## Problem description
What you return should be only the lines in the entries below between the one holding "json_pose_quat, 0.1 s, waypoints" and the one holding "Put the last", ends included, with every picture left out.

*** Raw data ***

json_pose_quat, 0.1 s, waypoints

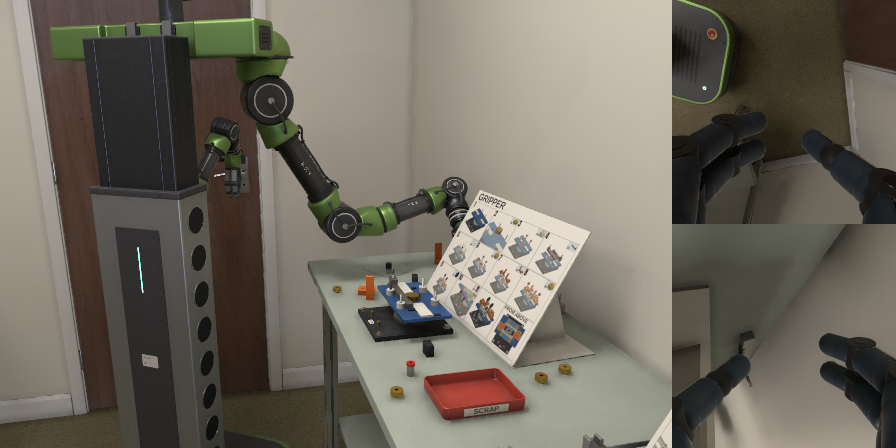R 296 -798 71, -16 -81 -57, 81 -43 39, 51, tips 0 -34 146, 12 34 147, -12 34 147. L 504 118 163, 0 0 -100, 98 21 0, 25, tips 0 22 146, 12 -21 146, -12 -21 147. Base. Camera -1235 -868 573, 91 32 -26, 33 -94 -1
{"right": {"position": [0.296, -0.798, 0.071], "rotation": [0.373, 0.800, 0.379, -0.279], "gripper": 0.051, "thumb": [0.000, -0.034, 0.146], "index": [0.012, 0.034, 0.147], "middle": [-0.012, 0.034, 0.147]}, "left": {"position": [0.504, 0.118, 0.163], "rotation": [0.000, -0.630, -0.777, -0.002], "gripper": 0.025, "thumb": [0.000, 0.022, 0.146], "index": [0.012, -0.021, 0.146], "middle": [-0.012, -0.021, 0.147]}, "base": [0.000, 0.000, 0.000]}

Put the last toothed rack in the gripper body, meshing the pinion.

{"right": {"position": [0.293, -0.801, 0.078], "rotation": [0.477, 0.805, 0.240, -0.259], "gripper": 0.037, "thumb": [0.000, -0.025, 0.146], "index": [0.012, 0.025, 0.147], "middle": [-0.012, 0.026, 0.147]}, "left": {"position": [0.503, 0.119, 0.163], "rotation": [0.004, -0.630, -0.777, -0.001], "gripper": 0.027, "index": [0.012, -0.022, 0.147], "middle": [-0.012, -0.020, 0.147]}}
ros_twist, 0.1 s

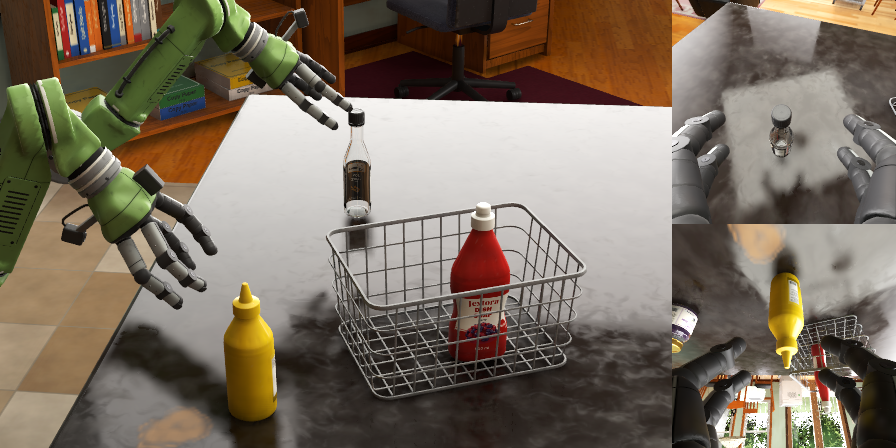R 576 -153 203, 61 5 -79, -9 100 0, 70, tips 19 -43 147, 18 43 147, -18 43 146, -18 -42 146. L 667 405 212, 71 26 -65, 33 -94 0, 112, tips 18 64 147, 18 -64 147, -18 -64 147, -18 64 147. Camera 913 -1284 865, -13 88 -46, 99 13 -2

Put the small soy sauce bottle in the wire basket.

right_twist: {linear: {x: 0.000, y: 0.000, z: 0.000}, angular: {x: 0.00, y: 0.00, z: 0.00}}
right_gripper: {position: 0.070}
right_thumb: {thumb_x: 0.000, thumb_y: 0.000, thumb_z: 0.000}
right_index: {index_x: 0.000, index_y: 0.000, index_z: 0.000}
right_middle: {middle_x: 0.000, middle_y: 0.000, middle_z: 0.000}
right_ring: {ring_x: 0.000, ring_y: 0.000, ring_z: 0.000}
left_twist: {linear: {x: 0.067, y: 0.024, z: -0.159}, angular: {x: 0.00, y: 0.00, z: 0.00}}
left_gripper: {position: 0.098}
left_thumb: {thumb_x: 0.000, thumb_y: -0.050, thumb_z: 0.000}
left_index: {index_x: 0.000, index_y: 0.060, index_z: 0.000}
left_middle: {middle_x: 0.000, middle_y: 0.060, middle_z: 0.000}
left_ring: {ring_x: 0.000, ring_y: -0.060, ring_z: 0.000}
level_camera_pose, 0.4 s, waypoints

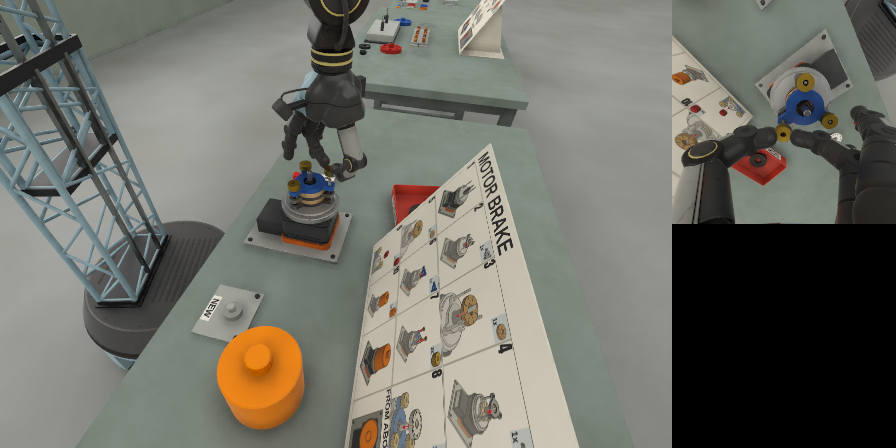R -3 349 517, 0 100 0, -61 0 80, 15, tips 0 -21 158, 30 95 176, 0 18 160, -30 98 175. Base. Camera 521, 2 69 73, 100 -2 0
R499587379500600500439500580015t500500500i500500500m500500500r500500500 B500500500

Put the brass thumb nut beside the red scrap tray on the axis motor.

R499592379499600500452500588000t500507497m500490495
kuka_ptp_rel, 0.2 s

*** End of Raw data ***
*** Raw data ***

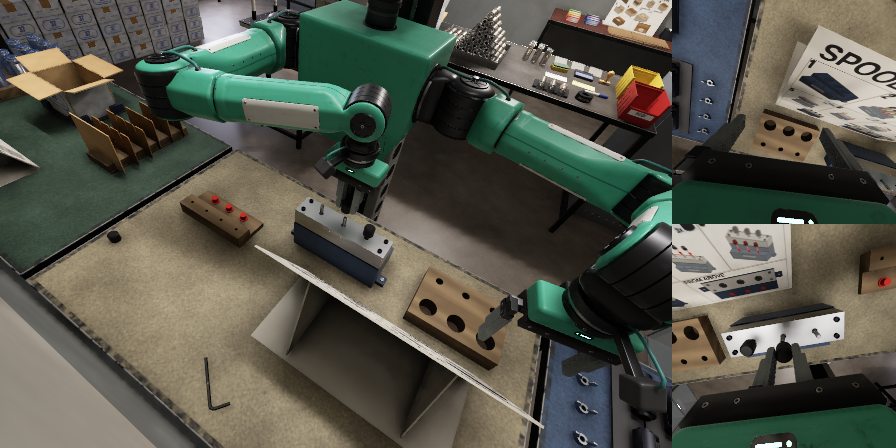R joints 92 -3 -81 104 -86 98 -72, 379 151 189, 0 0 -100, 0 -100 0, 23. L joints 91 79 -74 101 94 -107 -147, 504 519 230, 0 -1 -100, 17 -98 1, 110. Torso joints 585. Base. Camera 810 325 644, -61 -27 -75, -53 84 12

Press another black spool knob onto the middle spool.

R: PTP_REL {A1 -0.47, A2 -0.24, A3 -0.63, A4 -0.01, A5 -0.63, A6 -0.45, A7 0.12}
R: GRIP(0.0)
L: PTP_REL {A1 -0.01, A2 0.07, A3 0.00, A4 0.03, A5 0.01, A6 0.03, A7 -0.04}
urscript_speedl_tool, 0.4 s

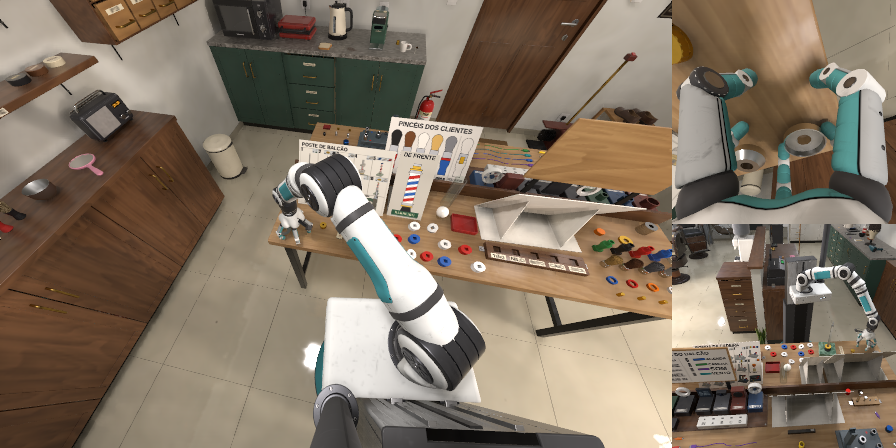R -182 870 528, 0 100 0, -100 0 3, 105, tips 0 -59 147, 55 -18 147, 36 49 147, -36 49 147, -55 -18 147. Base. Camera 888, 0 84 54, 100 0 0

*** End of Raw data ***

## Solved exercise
json_pose_quat, 0.1 s, waypoints

R 296 -798 71, -16 -81 -57, 81 -43 39, 51, tips 0 -34 146, 12 34 147, -12 34 147. L 504 118 163, 0 0 -100, 98 21 0, 25, tips 0 22 146, 12 -21 146, -12 -21 147. Base. Camera -1235 -868 573, 91 32 -26, 33 -94 -1
{"right": {"position": [0.296, -0.798, 0.071], "rotation": [0.373, 0.800, 0.379, -0.279], "gripper": 0.051, "thumb": [0.000, -0.034, 0.146], "index": [0.012, 0.034, 0.147], "middle": [-0.012, 0.034, 0.147]}, "left": {"position": [0.504, 0.118, 0.163], "rotation": [0.000, -0.630, -0.777, -0.002], "gripper": 0.025, "thumb": [0.000, 0.022, 0.146], "index": [0.012, -0.021, 0.146], "middle": [-0.012, -0.021, 0.147]}, "base": [0.000, 0.000, 0.000]}

Put the last toothed rack in the gripper body, meshing the pinion.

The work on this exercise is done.